Documents show Zoom AI Companiona generative tool built on LLM models from OpenAI, Anthropic, Meta, and the company’s own models, introduced last fall. It can take a meeting transcript and organize it into templates or create tables, checklists, and trackers to organize processes and tasks. The documents can then be integrated into Zoom meetings for sharing and editing.

“AI is what makes the experience so different,” says Smita Hashim, Zoom’s chief product officer. “The goal is that the mundane, high-effort tasks that take up so much of our time can be done by AI.”

Zoom Docs is the latest update to the company’s collaboration tool Workplace, which was published in MarchIt’s an attempt to attract customers in a crowded market: Google Workspace and Microsoft 365 dominate the space and have already added their own AI features to tools and their laptops.

“It’s a very difficult market to compete in,” says Will McKeon-White, senior analyst for infrastructure and operations at Forrester, but it’s not impossible—Google Docs has thrived in a world where Microsoft Word once reigned supreme. Google Workspace has more than 3 billion usersone sec Microsoft Teams has over 320 million monthly busy users.

Here, Zoom is betting on price, which will matter: Its Workplace plans include the company’s AI Companion software (Zoom Workplace Costs between $14 and $19 per user per month for smaller businesses. Microsoft Co-pilot for 365 the add-on costs $30 per month per user, and Twins for businesses from Google costs $20 to $30 per user per month, on top of the basic cost of the service).

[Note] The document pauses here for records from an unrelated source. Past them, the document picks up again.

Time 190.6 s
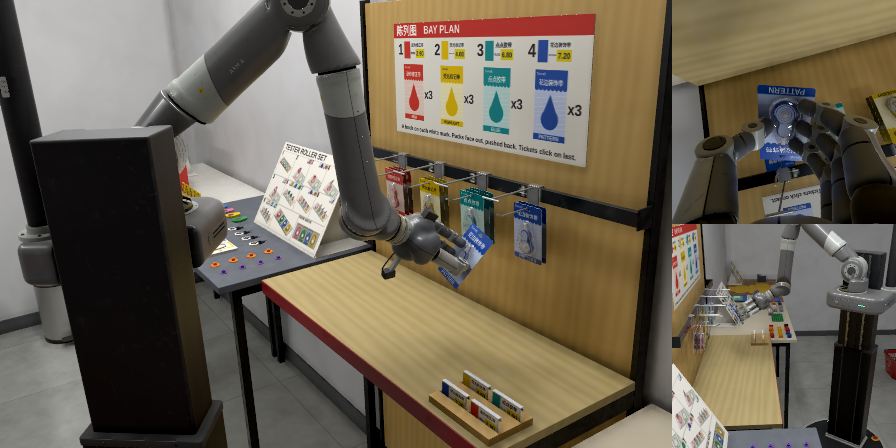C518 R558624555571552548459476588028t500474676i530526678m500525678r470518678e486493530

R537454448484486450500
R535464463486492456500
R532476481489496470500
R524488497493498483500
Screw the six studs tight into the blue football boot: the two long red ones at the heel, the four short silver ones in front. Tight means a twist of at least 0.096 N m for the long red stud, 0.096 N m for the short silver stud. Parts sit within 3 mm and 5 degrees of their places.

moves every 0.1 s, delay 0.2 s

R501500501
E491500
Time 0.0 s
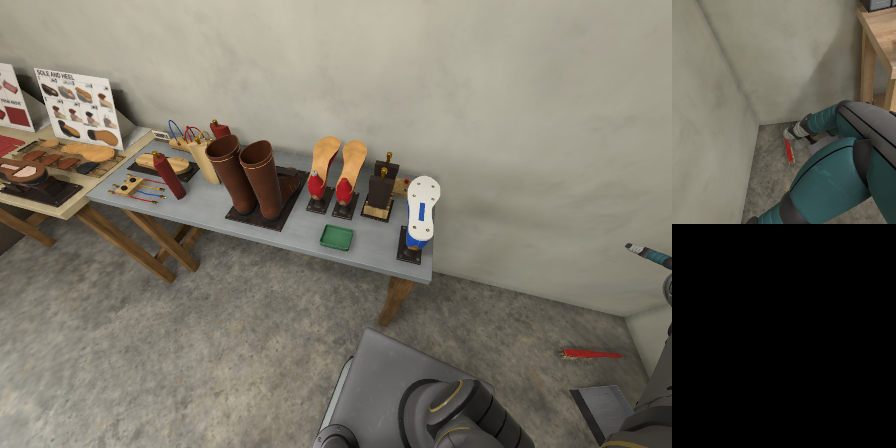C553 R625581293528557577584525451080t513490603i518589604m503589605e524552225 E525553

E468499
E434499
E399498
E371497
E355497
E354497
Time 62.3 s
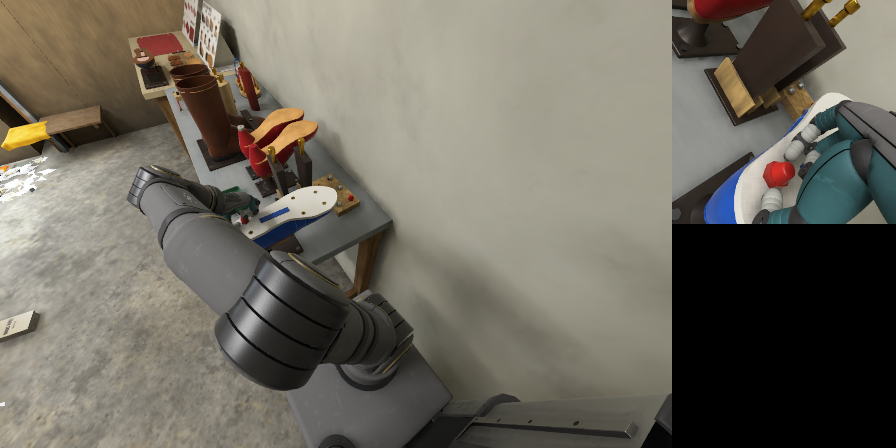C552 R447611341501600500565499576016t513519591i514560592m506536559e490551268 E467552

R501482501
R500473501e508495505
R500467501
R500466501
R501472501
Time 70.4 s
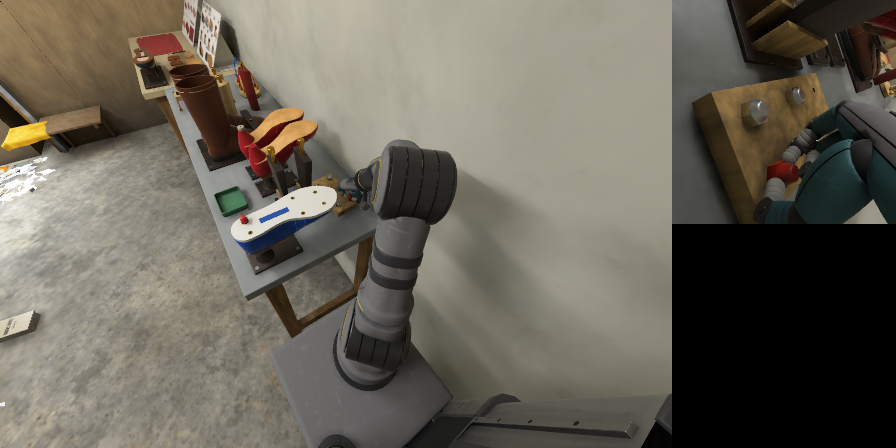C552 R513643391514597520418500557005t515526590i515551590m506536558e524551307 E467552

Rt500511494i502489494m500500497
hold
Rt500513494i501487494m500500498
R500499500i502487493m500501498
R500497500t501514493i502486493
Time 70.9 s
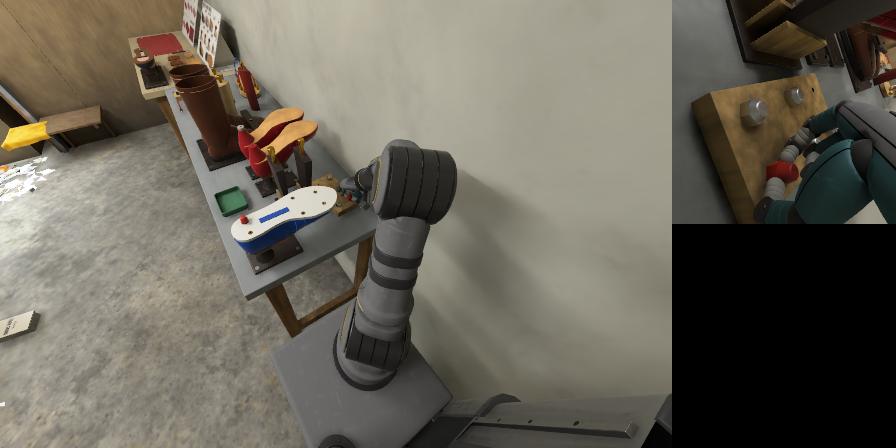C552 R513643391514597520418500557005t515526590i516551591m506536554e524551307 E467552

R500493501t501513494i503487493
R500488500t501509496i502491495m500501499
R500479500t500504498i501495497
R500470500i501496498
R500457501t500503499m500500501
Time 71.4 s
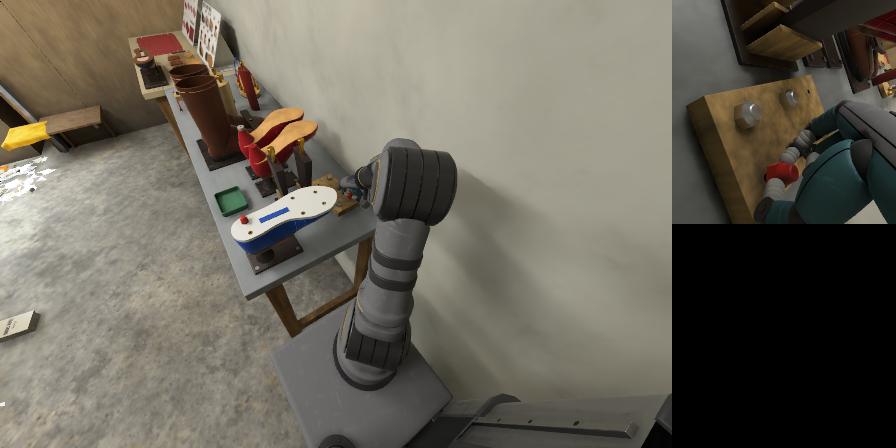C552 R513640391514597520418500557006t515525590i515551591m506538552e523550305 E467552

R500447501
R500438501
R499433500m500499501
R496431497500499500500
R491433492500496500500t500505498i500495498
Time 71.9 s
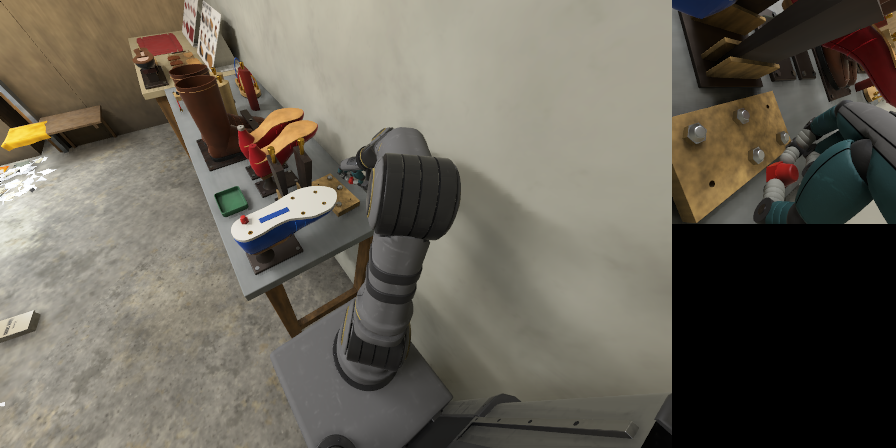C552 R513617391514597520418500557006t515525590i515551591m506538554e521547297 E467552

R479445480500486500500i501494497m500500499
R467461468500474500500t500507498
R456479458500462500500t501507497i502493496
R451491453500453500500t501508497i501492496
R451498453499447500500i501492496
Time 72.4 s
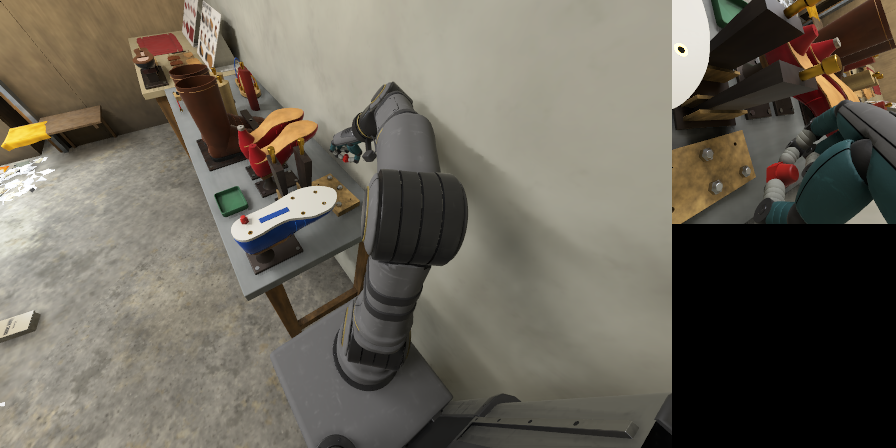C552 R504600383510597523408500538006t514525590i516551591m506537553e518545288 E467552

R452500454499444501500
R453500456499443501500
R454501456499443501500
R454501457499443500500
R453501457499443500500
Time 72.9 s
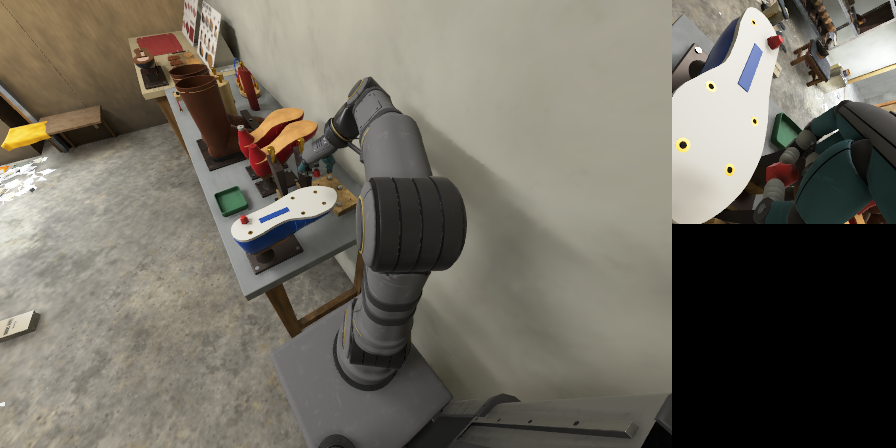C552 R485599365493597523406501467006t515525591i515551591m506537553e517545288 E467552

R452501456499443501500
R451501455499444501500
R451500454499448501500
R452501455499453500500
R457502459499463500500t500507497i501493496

Gemini can also support users brainstorm Google Docscreate images, summarize and refine text. I Co-pilot can work in Word, PowerPoint and Excel, analyzing information, rewriting it and creating presentations.

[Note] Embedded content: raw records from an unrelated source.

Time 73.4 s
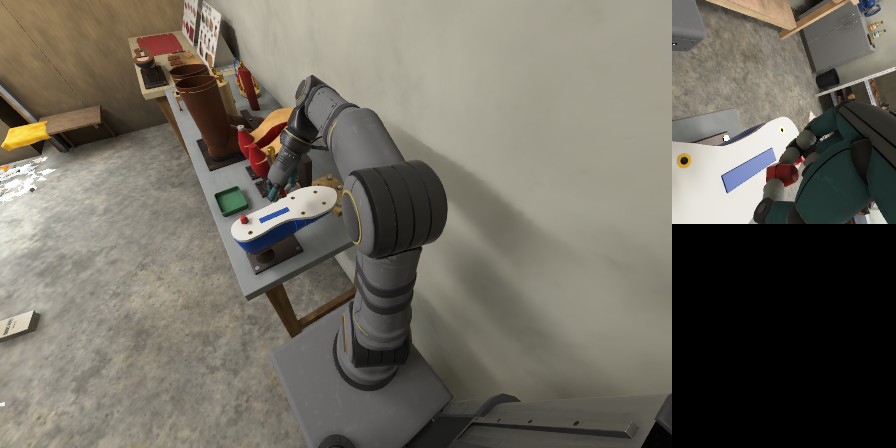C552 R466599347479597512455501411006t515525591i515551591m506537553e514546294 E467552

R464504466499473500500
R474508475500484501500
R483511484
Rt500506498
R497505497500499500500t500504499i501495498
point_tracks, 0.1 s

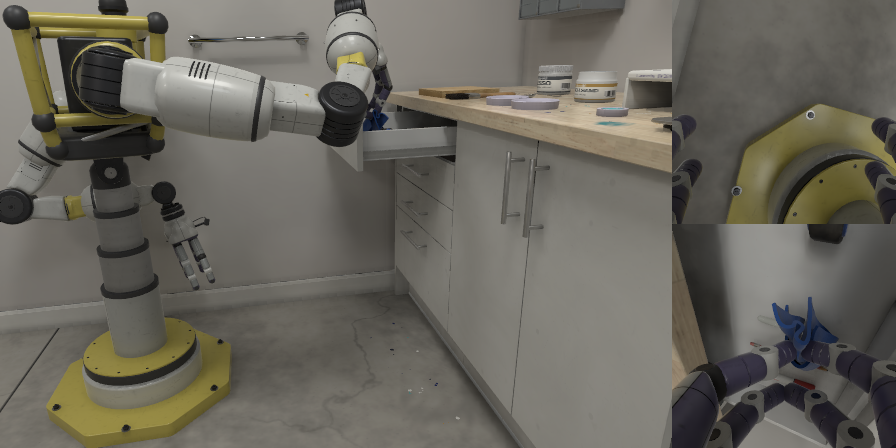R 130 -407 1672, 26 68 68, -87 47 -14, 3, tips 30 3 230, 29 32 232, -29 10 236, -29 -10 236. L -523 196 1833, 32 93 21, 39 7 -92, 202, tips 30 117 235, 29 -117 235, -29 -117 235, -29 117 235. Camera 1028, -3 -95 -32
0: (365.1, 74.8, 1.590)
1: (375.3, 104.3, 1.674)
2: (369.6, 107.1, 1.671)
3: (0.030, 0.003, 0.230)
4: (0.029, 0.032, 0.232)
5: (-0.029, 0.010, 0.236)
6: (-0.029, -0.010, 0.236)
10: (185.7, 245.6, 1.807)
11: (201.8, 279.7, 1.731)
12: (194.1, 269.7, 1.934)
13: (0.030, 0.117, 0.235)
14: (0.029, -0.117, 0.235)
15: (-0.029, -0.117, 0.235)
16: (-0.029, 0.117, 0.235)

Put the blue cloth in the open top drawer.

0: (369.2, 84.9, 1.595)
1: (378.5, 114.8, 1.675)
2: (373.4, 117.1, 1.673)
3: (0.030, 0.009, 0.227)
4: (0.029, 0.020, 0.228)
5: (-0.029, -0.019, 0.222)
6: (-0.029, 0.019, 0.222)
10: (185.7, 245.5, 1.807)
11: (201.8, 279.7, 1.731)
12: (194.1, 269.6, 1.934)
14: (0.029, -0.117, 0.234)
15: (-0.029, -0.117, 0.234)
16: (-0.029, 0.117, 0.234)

Convincing companies to switch from one workplace technology provider to another is tough, and Zoom can count on the fact that many organizations are already using Zoom alongside another, leaving them open to the switch. Zoom was looking for the next substantial thing that could replicate its rapid growth during Covid-19 lockdowns, as people worked via Zoom and even attended Zoom weddings. By early 2023, the company had reached a tipping point — the number of customers willing to pay for Zoom had already done so, and fewer were turning to it for “fun” Zoom calls with family or friends.

Business fell from the Nasdaq 100 at the end of 2023.and its stock price is down nearly 90 percent from its 2020 peak. Zoom laid off about 15 percent of its staff in early 2023, but apparently aware of the need to expand, it has begun integrating more calendar features and added cartoon avatars. Zoom has also recently seen growth in its Contact Centercustomer service channel for businesses. But to compete with bundled services like Google and Microsoft, which also offer video calls, it needs to do more.